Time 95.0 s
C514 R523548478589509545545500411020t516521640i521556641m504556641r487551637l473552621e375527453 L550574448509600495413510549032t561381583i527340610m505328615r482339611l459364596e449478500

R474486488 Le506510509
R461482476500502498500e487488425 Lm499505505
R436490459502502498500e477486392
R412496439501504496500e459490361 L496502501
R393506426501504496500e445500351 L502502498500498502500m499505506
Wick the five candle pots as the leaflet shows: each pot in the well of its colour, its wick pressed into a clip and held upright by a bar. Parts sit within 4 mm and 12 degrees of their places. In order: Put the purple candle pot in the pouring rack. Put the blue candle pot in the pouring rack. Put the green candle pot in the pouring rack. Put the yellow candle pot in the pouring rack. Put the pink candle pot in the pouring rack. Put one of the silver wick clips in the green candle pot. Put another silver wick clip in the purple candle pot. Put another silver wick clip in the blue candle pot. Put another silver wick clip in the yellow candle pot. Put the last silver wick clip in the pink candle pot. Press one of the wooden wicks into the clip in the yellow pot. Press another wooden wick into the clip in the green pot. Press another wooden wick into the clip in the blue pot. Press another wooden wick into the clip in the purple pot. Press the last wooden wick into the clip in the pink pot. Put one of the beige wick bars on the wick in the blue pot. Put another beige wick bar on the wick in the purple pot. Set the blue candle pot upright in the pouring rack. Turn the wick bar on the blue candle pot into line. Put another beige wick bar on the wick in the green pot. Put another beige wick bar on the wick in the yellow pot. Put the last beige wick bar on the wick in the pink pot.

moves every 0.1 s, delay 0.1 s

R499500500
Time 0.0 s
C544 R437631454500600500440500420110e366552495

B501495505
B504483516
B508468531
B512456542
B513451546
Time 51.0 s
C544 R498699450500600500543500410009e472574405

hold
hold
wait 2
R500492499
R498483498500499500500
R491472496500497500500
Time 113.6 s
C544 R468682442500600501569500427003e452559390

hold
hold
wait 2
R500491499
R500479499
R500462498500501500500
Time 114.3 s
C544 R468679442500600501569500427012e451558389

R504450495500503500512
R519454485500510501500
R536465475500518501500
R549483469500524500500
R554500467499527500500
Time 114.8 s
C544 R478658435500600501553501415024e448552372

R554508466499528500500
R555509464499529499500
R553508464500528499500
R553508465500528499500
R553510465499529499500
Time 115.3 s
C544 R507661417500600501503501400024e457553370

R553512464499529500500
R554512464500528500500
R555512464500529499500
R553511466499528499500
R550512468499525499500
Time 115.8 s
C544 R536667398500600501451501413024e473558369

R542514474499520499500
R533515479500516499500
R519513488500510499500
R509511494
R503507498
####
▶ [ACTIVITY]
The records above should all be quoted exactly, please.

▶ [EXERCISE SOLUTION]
Time 95.0 s
C514 R523548478589509545545500411020t516521640i521556641m504556641r487551637l473552621e375527453 L550574448509600495413510549032t561381583i527340610m505328615r482339611l459364596e449478500

R474486488 Le506510509
R461482476500502498500e487488425 Lm499505505
R436490459502502498500e477486392
R412496439501504496500e459490361 L496502501
R393506426501504496500e445500351 L502502498500498502500m499505506
Wick the five candle pots as the leaflet shows: each pot in the well of its colour, its wick pressed into a clip and held upright by a bar. Parts sit within 4 mm and 12 degrees of their places. In order: Put the purple candle pot in the pouring rack. Put the blue candle pot in the pouring rack. Put the green candle pot in the pouring rack. Put the yellow candle pot in the pouring rack. Put the pink candle pot in the pouring rack. Put one of the silver wick clips in the green candle pot. Put another silver wick clip in the purple candle pot. Put another silver wick clip in the blue candle pot. Put another silver wick clip in the yellow candle pot. Put the last silver wick clip in the pink candle pot. Press one of the wooden wicks into the clip in the yellow pot. Press another wooden wick into the clip in the green pot. Press another wooden wick into the clip in the blue pot. Press another wooden wick into the clip in the purple pot. Press the last wooden wick into the clip in the pink pot. Put one of the beige wick bars on the wick in the blue pot. Put another beige wick bar on the wick in the purple pot. Set the blue candle pot upright in the pouring rack. Turn the wick bar on the blue candle pot into line. Put another beige wick bar on the wick in the green pot. Put another beige wick bar on the wick in the yellow pot. Put the last beige wick bar on the wick in the pink pot.

moves every 0.1 s, delay 0.1 s

R499500500
Time 0.0 s
C544 R437631454500600500440500420110e366552495

B501495505
B504483516
B508468531
B512456542
B513451546
Time 51.0 s
C544 R498699450500600500543500410009e472574405

hold
hold
wait 2
R500492499
R498483498500499500500
R491472496500497500500
Time 113.6 s
C544 R468682442500600501569500427003e452559390

hold
hold
wait 2
R500491499
R500479499
R500462498500501500500
Time 114.3 s
C544 R468679442500600501569500427012e451558389

R504450495500503500512
R519454485500510501500
R536465475500518501500
R549483469500524500500
R554500467499527500500
Time 114.8 s
C544 R478658435500600501553501415024e448552372

R554508466499528500500
R555509464499529499500
R553508464500528499500
R553508465500528499500
R553510465499529499500
Time 115.3 s
C544 R507661417500600501503501400024e457553370

R553512464499529500500
R554512464500528500500
R555512464500529499500
R553511466499528499500
R550512468499525499500
Time 115.8 s
C544 R536667398500600501451501413024e473558369

R542514474499520499500
R533515479500516499500
R519513488500510499500
R509511494
R503507498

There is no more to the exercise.